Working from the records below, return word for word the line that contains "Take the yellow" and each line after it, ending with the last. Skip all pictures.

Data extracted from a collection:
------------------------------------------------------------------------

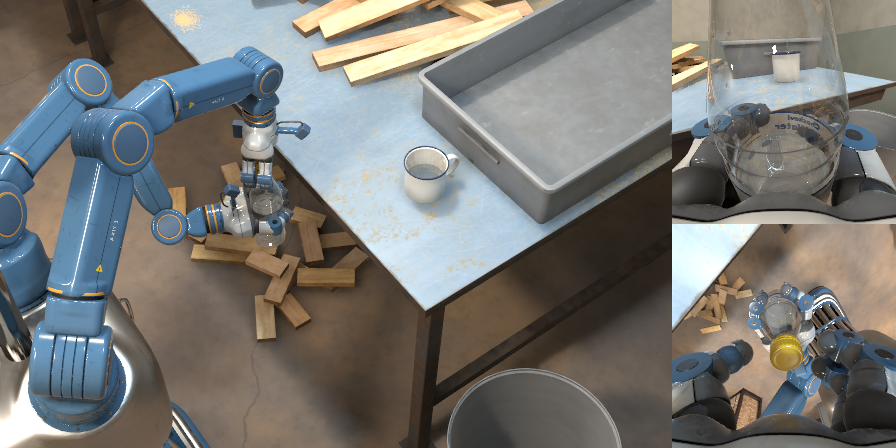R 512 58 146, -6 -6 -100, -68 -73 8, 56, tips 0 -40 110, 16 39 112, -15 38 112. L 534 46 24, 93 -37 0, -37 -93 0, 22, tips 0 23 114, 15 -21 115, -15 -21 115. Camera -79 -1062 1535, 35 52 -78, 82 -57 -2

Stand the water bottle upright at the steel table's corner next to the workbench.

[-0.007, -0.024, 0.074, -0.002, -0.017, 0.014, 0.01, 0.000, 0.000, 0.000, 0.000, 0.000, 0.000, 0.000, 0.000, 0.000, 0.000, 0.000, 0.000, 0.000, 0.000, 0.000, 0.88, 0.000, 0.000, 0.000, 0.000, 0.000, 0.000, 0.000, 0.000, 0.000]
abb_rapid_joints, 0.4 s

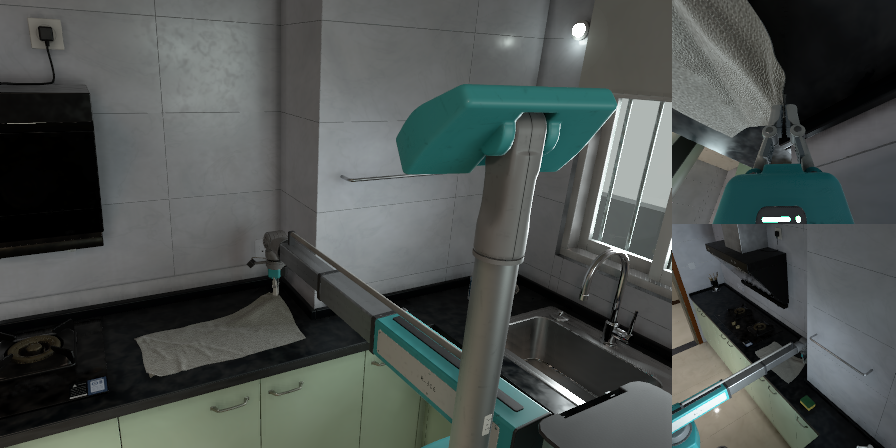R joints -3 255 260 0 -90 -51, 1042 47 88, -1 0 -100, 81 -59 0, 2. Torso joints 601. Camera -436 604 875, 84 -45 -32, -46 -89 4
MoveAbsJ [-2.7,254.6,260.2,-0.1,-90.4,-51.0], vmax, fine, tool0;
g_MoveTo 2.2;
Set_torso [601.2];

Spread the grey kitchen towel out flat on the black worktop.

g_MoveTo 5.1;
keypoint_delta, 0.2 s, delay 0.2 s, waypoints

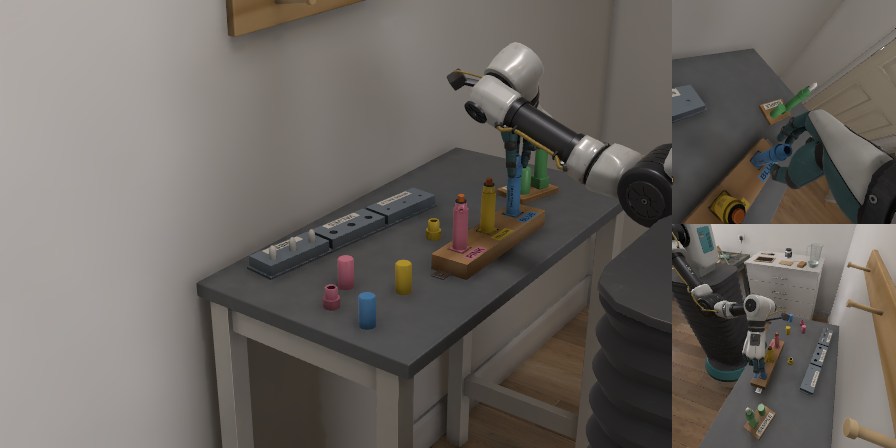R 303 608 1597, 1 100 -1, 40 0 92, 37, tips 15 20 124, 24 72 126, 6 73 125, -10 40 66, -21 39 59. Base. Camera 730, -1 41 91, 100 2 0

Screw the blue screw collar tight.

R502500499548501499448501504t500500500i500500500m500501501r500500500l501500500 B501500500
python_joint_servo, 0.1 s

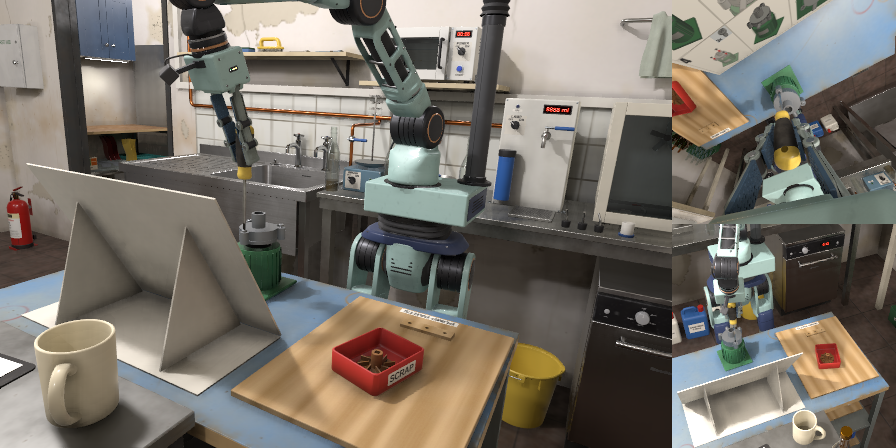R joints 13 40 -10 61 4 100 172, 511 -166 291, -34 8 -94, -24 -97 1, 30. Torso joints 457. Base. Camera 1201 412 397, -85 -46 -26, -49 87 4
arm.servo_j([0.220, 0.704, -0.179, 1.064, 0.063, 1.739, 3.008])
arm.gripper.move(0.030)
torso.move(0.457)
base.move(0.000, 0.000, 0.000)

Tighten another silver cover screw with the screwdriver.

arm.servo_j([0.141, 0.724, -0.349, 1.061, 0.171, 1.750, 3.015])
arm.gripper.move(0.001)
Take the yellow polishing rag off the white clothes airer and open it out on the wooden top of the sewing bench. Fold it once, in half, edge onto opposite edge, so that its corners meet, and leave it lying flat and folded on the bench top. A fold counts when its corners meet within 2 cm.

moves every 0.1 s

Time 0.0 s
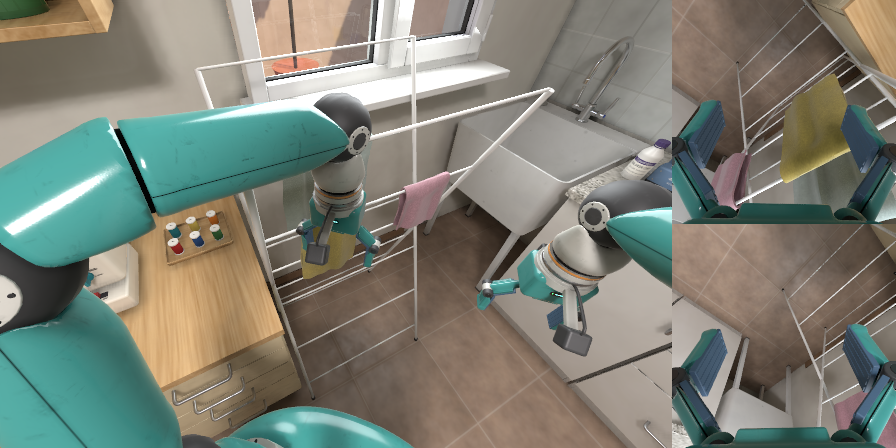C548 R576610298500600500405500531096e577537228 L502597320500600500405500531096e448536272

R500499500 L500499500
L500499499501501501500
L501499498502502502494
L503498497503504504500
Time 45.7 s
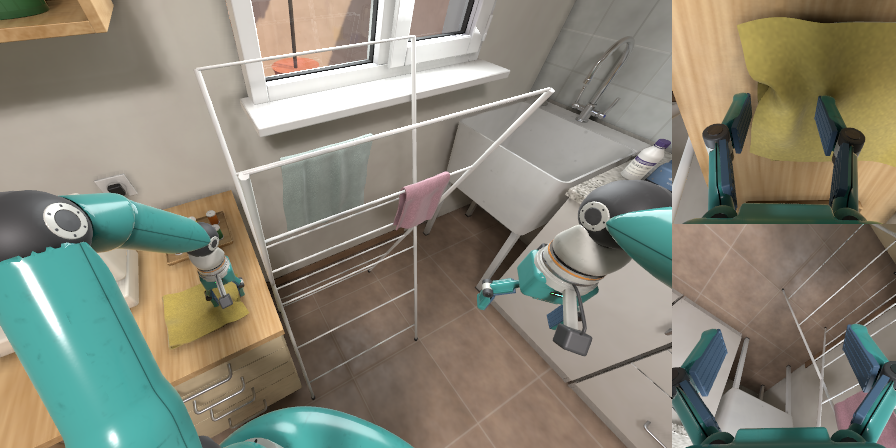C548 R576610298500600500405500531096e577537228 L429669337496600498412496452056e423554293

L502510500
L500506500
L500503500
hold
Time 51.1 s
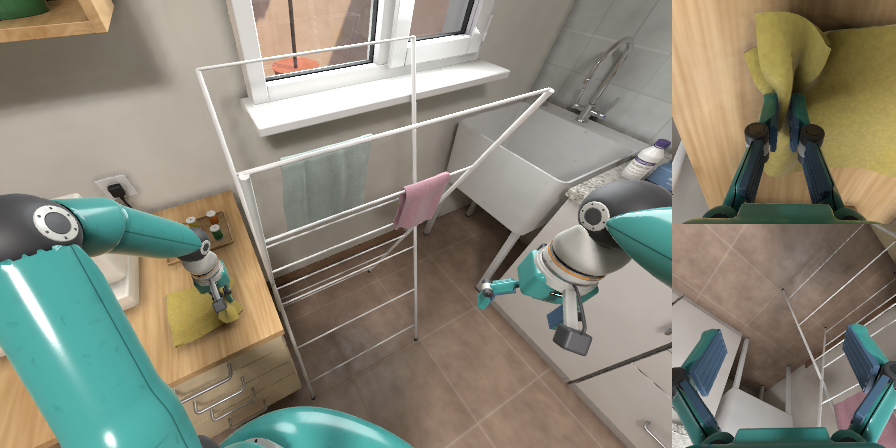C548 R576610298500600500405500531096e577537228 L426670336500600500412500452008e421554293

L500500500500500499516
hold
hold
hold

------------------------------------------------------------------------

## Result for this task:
Take the yellow polishing rag off the white clothes airer and open it out on the wooden top of the sewing bench. Fold it once, in half, edge onto opposite edge, so that its corners meet, and leave it lying flat and folded on the bench top. A fold counts when its corners meet within 2 cm.

moves every 0.1 s

Time 0.0 s
C548 R576610298500600500405500531096e577537228 L502597320500600500405500531096e448536272

R500499500 L500499500
L500499499501501501500
L501499498502502502494
L503498497503504504500
Time 45.7 s
C548 R576610298500600500405500531096e577537228 L429669337496600498412496452056e423554293

L502510500
L500506500
L500503500
hold
Time 51.1 s
C548 R576610298500600500405500531096e577537228 L426670336500600500412500452008e421554293

L500500500500500499516
hold
hold
hold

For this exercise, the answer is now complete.